In a matter of a year I had lost my health, career, creative capacities, physical conditioning, ability to play sports, and any social life I had known. Worse yet, because of the demeaning stigma of a maliciously worded disease name, I have had to hide my condition from the world, in order to not be viewed as some sort of faker. Luckily, the support of my friends and family never waivered, because they have respected my tenacity and toughness from when I was a kid. In fact, they recently reminded me about how I used to brag about my superior health, and predict that when I was 50, I would look like a 20 year old. I had never been sick my entire life.
Throughout the four years of chronic illness, I have maintained my deep faith, trusting that there is a larger good that I am being shown through my horrific ordeal. Like the Biblical character JOB, I feel my mettle is being tested. To date, I know that I have passed that test, even in the midst of invisibility and near mockery from the scientific community and Government agencies, which have chosen to waste research on a psychogenesis for this debilitating physical disease, with the scant funds they have been given.
I have also heard certain researchers claim CFS is simply depression. The irony is quite striking to me. The incredible fact is that I am not depressed, when by all accounts I should be. I am hopeful and determined. And unrelenting. I will not stop til I am cured. There is a God who is watching, and he is gauging how I handle this absurd set of circumstances fate has delivered to me. And he is proud of what I have done with them. I can say that with no arrogance or exaggeration whatsoever. I have held my head high, even when I could barely walk down the street. Yet, I would be very curious to see how those who brazenly float such demeaning theories would mentally endure under similar circumstances.
Dr. Collins, from one man of faith to another, I implore you to honor the funding requests I have requested. I have turned to my faith time and again with a spirit of courage and strength, though physically very ill. Indeed, I have spiritually grown a great deal as a result. But I have carried my cross for too long. I have endured too much. There needs to be a speedy end to this road I am on. I just want my life back.

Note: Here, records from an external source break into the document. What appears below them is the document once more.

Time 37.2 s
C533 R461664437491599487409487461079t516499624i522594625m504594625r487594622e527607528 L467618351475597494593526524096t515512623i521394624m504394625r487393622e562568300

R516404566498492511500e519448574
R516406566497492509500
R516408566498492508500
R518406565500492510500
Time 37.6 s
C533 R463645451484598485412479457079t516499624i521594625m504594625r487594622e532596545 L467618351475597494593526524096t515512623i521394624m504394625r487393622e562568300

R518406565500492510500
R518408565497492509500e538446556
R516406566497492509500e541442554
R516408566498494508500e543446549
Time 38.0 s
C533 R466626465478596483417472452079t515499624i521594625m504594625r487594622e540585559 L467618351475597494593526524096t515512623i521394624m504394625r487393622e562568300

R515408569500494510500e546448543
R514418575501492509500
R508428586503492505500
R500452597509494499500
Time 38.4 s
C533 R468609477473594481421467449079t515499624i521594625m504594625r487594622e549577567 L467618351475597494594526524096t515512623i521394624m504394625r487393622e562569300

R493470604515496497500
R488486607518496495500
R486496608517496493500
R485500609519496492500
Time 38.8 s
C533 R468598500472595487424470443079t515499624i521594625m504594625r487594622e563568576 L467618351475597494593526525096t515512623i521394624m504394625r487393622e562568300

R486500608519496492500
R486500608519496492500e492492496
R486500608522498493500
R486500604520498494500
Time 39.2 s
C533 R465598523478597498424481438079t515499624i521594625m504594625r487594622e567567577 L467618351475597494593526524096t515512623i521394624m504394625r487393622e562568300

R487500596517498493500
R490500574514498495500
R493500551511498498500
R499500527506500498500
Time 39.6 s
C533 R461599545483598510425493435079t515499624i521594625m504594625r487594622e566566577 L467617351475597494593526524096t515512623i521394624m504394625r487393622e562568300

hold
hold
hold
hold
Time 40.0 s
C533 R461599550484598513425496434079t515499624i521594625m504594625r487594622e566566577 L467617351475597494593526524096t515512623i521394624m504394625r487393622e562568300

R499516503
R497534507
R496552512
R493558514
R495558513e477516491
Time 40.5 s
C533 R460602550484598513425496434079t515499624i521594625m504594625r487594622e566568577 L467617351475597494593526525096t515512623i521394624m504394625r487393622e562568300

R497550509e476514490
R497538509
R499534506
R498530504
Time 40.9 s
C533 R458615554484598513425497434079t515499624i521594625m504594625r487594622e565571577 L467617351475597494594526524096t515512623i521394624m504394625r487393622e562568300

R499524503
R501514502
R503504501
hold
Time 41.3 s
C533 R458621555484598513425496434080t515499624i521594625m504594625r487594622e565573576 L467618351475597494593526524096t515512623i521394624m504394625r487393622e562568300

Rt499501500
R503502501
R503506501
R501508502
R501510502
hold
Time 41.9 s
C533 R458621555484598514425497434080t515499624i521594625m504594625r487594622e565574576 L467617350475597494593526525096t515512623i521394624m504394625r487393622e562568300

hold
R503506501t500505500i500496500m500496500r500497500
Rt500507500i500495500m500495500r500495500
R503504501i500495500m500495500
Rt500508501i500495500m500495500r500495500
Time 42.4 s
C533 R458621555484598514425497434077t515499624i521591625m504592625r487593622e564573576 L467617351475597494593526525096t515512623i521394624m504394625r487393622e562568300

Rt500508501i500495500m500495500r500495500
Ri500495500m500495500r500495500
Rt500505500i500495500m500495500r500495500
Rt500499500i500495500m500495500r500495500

I have been frozen in time, and am approaching 39. There is still time for me to regain the physical existence I am entitled to. I know that you have the power and purse strings to fast track this research to a speedy therapeutic end. Please do.
I’ve recently observed several clips of you singing on Youtube. In each of them, I was struck by your infectious passion and love of life. This is what I want back. I want that creative joy back that is buried beneath a sick body.
Please send massive funding for clinical trials. Please massively fund the Whittemore Peterson Institute. And please say a prayer for me.